= Richard Rosecrance =

Richard Newton Rosecrance (24 October 1930 – 7 March 2024) was an American political scientist. His research and teaching was focused on international relations, in particular the link between economics and international relations. His research and writing also touched upon the study of history. Rosecrance was an adherent of liberal international relations theory.

==Education==
Rosecrance received his BA from Swarthmore College, and his MA and PhD under William Yandell Elliott from Harvard University.

== Career ==
During the 1960s, Rosecrance taught at the University of California, Los Angeles. He was Director of what later became known as the Burkle Center for International Relations at UCLA. During the 1970s, Rosecrance was on the faculty of Cornell University, where he was the Walter S. Carpenter Jr. Professor of International and Comparative Politics.

He served on the Policy Planning Council of the U.S. Department of State and has received Guggenheim, Fulbright, Rockefeller, Ford, and many other fellowships. Rosecrance has held visiting positions at the International Institute for Strategic Studies, King's College London, the London School of Economics, the European University Institute (Florence), and the Australian National University.

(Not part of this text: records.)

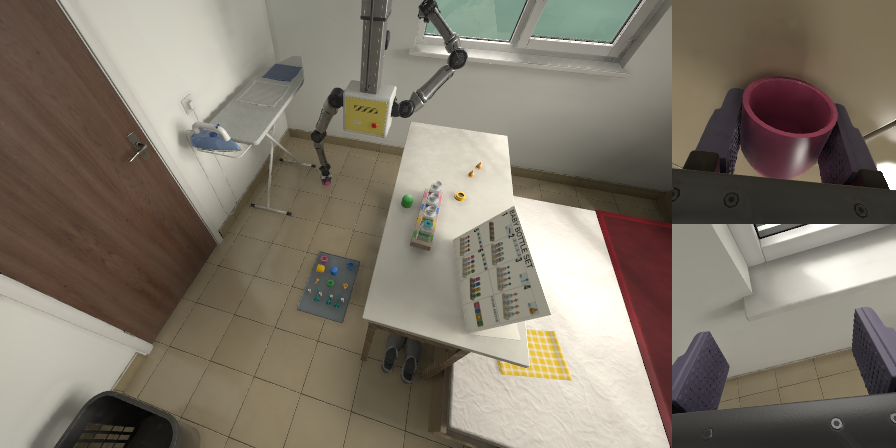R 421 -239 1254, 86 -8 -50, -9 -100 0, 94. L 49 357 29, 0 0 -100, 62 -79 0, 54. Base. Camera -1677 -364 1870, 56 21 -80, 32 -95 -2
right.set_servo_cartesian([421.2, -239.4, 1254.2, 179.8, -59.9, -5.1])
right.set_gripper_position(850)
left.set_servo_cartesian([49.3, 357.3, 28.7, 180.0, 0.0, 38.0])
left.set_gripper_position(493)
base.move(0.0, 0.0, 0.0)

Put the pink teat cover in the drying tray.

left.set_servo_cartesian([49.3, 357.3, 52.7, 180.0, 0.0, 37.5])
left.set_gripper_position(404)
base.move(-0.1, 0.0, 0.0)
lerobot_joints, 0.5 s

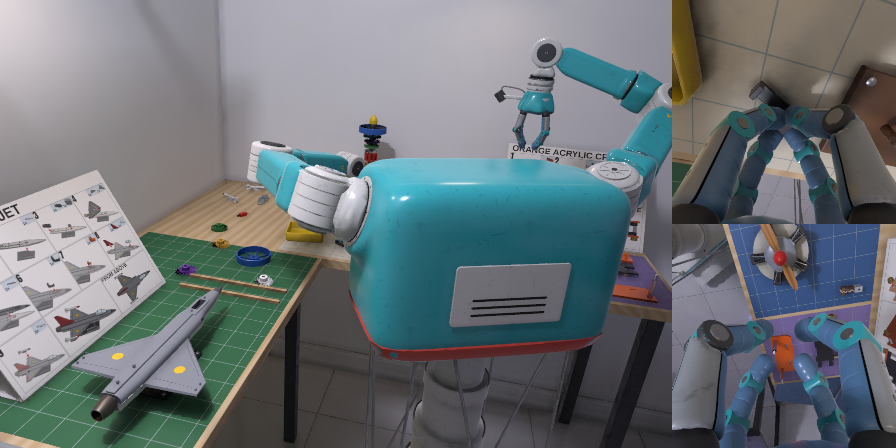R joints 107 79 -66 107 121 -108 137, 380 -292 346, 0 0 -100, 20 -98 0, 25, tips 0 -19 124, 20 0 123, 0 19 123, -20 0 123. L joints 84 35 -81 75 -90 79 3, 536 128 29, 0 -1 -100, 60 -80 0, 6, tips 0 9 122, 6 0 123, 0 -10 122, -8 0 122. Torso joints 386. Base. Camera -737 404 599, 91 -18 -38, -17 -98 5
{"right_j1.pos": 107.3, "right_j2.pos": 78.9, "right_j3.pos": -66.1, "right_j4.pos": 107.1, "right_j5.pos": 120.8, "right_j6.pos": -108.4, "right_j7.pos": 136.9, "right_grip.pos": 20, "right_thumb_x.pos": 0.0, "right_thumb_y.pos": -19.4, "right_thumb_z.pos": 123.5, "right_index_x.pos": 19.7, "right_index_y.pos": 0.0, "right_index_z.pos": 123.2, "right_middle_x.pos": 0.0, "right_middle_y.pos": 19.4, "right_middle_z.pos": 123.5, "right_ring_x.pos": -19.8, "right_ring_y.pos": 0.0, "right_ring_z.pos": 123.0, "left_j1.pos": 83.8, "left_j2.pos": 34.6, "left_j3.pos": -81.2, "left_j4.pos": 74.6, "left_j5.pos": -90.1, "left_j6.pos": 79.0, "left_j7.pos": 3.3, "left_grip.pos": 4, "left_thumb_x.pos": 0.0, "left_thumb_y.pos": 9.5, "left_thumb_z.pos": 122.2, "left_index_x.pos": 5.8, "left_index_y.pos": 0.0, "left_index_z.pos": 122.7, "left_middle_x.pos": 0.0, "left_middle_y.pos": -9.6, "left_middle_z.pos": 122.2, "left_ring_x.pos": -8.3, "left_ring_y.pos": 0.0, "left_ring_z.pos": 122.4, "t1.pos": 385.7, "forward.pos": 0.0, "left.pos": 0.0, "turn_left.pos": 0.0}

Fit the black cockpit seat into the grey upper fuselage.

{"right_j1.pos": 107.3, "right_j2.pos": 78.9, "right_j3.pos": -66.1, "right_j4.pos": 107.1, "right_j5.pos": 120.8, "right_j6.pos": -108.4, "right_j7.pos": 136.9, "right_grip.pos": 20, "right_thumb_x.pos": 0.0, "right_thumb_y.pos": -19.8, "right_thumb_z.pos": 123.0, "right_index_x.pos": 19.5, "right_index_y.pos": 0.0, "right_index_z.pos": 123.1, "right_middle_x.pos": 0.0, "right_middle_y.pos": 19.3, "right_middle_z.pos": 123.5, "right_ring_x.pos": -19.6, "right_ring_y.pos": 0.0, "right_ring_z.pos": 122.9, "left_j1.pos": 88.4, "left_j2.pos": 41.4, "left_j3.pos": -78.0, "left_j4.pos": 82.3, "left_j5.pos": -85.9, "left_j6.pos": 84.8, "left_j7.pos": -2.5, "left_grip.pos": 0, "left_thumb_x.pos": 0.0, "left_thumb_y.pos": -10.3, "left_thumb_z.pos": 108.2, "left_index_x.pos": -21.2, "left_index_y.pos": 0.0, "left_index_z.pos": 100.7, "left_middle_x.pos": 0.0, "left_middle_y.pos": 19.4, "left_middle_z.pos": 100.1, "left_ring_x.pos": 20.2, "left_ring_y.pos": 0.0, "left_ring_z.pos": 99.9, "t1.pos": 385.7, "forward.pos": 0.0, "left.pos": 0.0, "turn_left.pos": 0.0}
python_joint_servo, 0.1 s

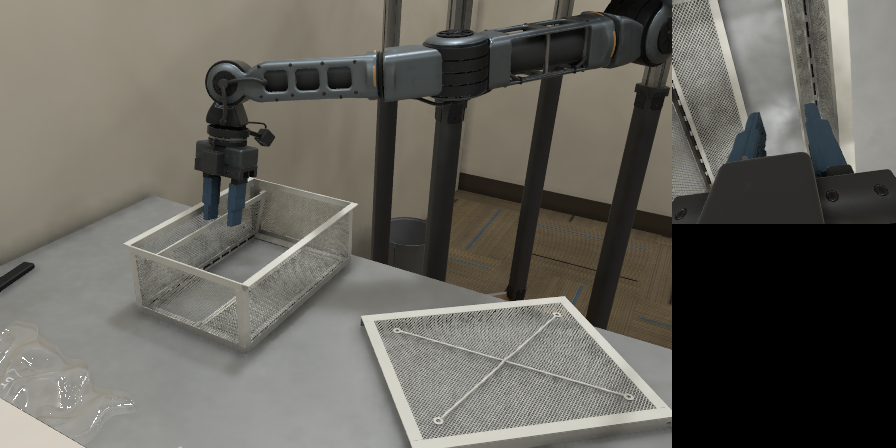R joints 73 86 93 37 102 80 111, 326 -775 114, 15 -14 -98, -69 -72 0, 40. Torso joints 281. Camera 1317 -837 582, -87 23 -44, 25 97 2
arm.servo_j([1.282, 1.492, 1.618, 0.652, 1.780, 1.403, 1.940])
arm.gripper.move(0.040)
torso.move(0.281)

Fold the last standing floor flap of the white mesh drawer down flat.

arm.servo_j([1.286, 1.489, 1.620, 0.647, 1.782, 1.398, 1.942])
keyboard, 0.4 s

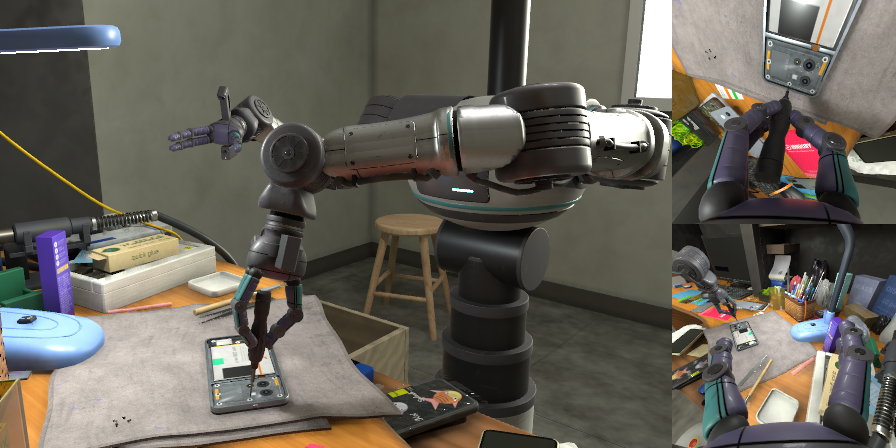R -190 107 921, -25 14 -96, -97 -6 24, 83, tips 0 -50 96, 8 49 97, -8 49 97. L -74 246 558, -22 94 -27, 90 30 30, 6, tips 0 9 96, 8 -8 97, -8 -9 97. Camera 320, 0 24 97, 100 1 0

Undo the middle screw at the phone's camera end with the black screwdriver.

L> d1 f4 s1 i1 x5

Rosecrance was adjunct professor in Public Policy at the John F. Kennedy School of Government at Harvard University. In addition he was Research Professor of Political Science at the University of California and Senior Fellow in the Belfer Center for Science and International Affairs at the John F. Kennedy School of Government.

Rosecrance died on March 7, 2024, at the age of 93.

==Publications==

Rosecrance has written widely on international topics including:
- Australian diplomacy and Japan, 1945-1951 (1962)
- Action and Reaction in World Politics (1963)
- The dispersion of nuclear weapons : strategy and politics (1964)
- Defense of the Realm: British Strategy in the Nuclear Epoch (1968)
- International Relations: Peace or War? (1973)
- The Rise of the Trading State (1986)
- The Rise of the Virtual State (1999, translated into Malay, Chinese, Japanese, Arabic, and German)
- America's Economic Resurgence (1990)
- The Costs of Conflict (1999, coeditor)
- The Domestic Bases of Grand Strategy (1993)
- The New Great Power Coalition (2001, editor)
- No More States? (2006, editor).
- The Resurgence of the West: How a Transatlantic Union Can Prevent War and Restore the United States and Europe (2013)
- Mergers and International Politics (in progress?)
- The Next Great War? The Roots of World War I and the Risk of U.S.-China Conflict (2014, co-editor)
- International Politics: How History Modifies Theory (2018, co-editor).